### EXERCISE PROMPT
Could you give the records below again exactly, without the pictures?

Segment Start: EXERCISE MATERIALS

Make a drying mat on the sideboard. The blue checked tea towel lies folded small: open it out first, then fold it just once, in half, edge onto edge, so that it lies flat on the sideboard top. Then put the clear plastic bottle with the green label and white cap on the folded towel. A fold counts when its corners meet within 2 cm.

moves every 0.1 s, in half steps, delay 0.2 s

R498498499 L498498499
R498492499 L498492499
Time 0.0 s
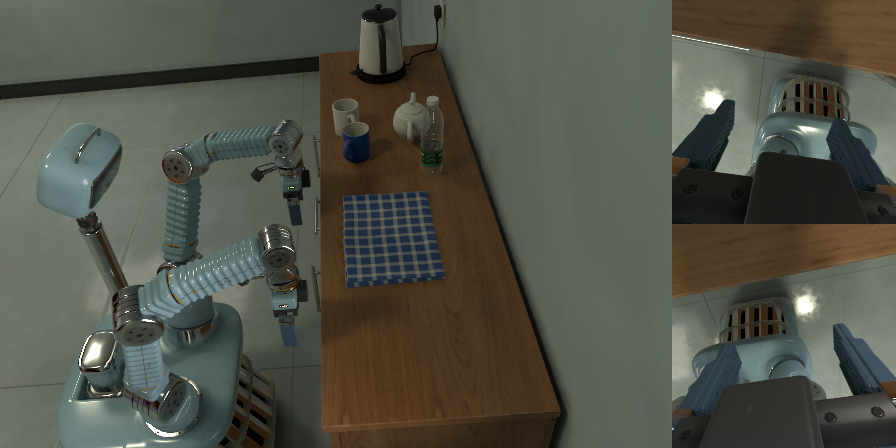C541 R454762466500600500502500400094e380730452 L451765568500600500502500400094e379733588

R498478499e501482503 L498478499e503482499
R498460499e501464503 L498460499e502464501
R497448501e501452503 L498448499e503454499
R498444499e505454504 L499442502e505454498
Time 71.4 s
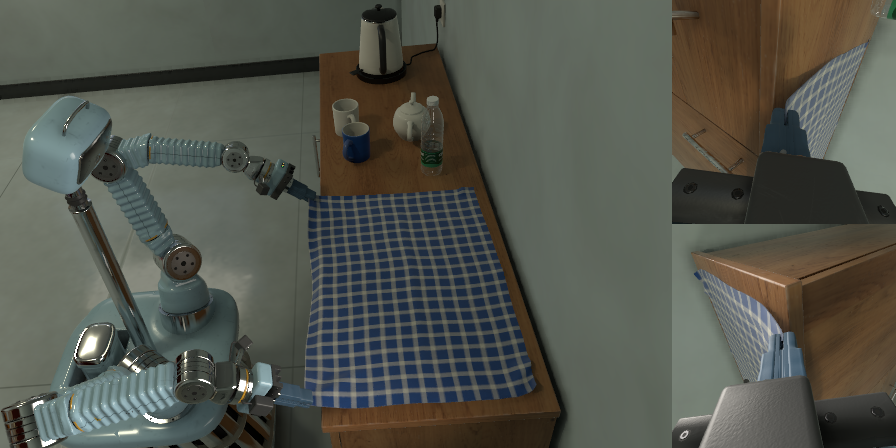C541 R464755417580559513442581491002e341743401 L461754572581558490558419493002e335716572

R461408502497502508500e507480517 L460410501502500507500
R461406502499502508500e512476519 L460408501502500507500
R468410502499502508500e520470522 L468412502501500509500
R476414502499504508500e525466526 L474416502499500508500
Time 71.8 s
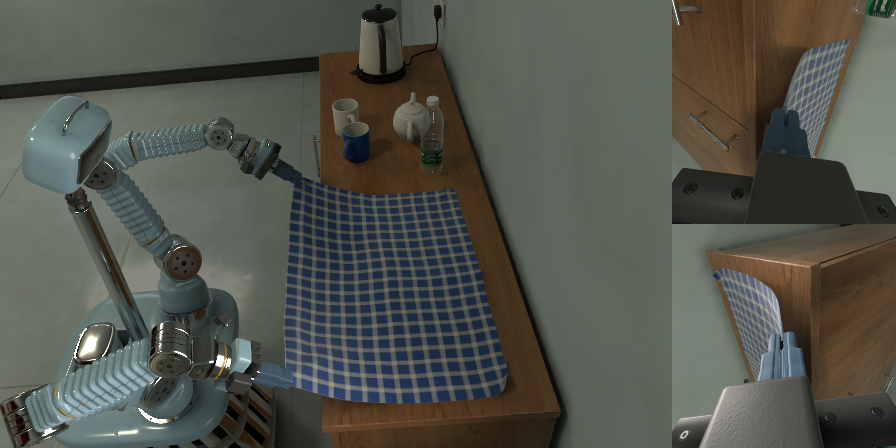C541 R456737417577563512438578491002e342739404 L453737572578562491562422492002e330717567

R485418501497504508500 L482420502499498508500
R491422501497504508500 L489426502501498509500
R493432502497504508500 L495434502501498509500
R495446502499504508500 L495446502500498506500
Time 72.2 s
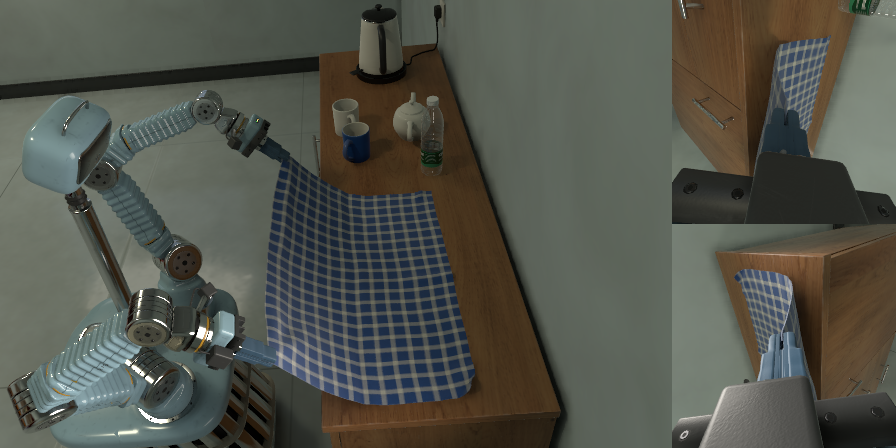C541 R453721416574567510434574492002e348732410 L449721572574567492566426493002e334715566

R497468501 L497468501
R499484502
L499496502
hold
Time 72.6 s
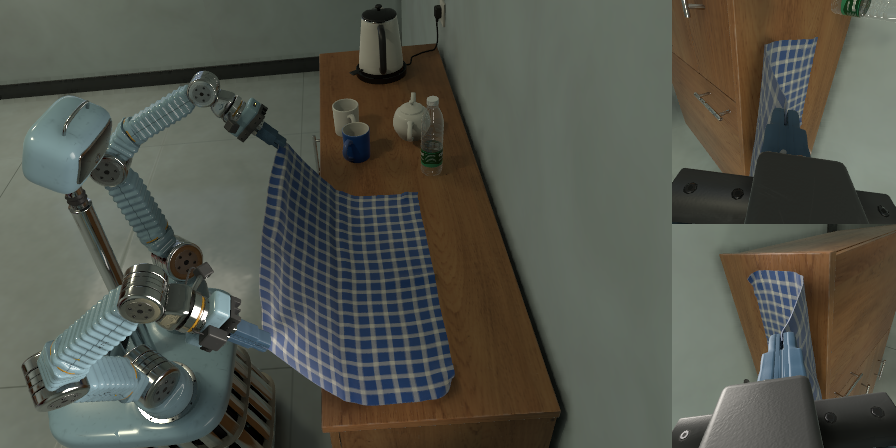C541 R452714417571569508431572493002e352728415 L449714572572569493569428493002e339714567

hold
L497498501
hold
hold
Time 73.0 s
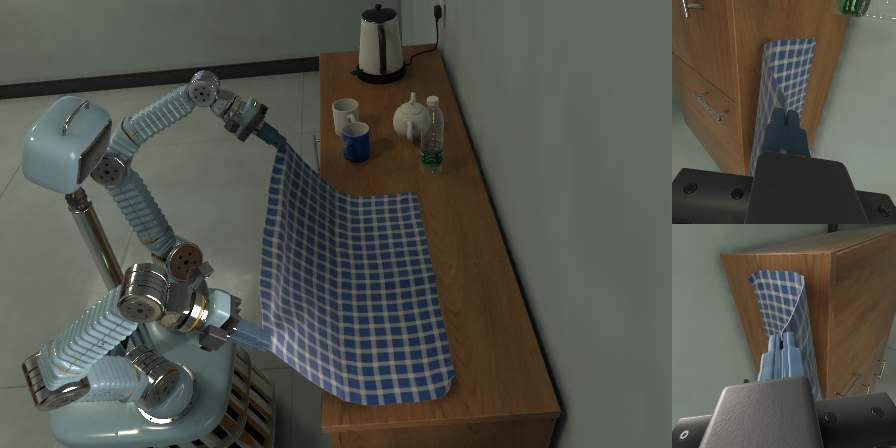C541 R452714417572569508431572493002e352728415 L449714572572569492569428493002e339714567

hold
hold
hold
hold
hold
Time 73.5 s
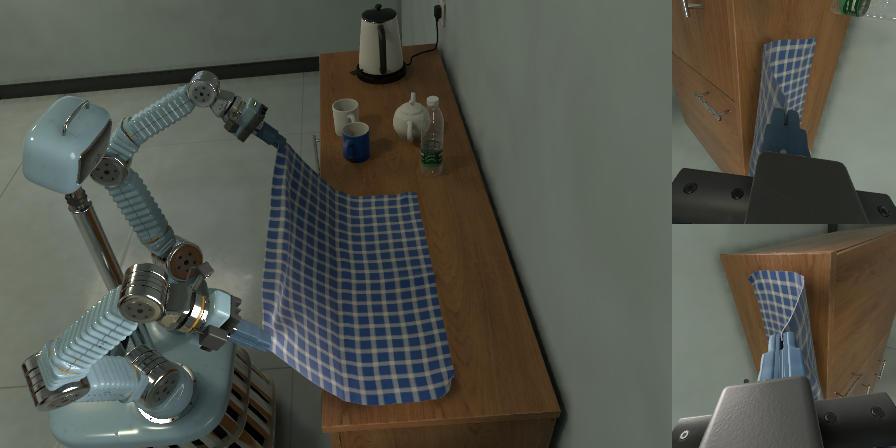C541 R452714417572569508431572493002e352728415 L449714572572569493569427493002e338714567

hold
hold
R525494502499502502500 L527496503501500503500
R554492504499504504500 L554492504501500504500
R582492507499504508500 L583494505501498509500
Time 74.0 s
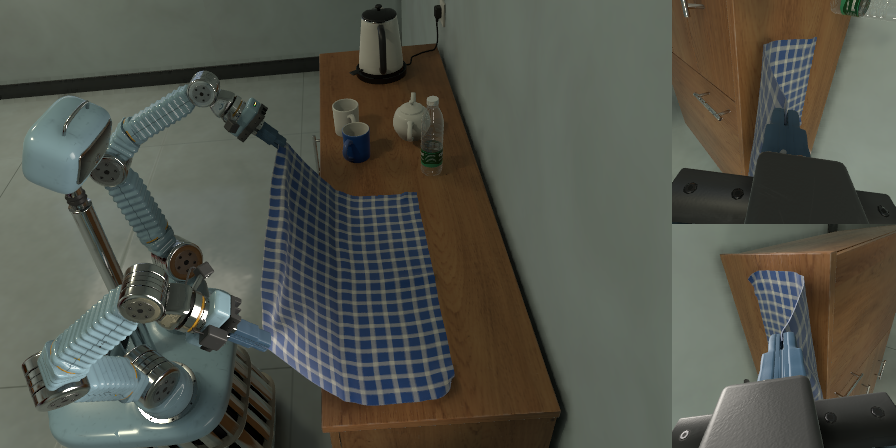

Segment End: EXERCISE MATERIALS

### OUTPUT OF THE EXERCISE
Make a drying mat on the sideboard. The blue checked tea towel lies folded small: open it out first, then fold it just once, in half, edge onto edge, so that it lies flat on the sideboard top. Then put the clear plastic bottle with the green label and white cap on the folded towel. A fold counts when its corners meet within 2 cm.

moves every 0.1 s, in half steps, delay 0.2 s

R498498499 L498498499
R498492499 L498492499
Time 0.0 s
C541 R454762466500600500502500400094e380730452 L451765568500600500502500400094e379733588

R498478499e501482503 L498478499e503482499
R498460499e501464503 L498460499e502464501
R497448501e501452503 L498448499e503454499
R498444499e505454504 L499442502e505454498
Time 71.4 s
C541 R464755417580559513442581491002e341743401 L461754572581558490558419493002e335716572

R461408502497502508500e507480517 L460410501502500507500
R461406502499502508500e512476519 L460408501502500507500
R468410502499502508500e520470522 L468412502501500509500
R476414502499504508500e525466526 L474416502499500508500
Time 71.8 s
C541 R456737417577563512438578491002e342739404 L453737572578562491562422492002e330717567

R485418501497504508500 L482420502499498508500
R491422501497504508500 L489426502501498509500
R493432502497504508500 L495434502501498509500
R495446502499504508500 L495446502500498506500
Time 72.2 s
C541 R453721416574567510434574492002e348732410 L449721572574567492566426493002e334715566

R497468501 L497468501
R499484502
L499496502
hold
Time 72.6 s
C541 R452714417571569508431572493002e352728415 L449714572572569493569428493002e339714567

hold
L497498501
hold
hold
Time 73.0 s
C541 R452714417572569508431572493002e352728415 L449714572572569492569428493002e339714567

hold
hold
hold
hold
hold
Time 73.5 s
C541 R452714417572569508431572493002e352728415 L449714572572569493569427493002e338714567

hold
hold
R525494502499502502500 L527496503501500503500
R554492504499504504500 L554492504501500504500
R582492507499504508500 L583494505501498509500
Time 74.0 s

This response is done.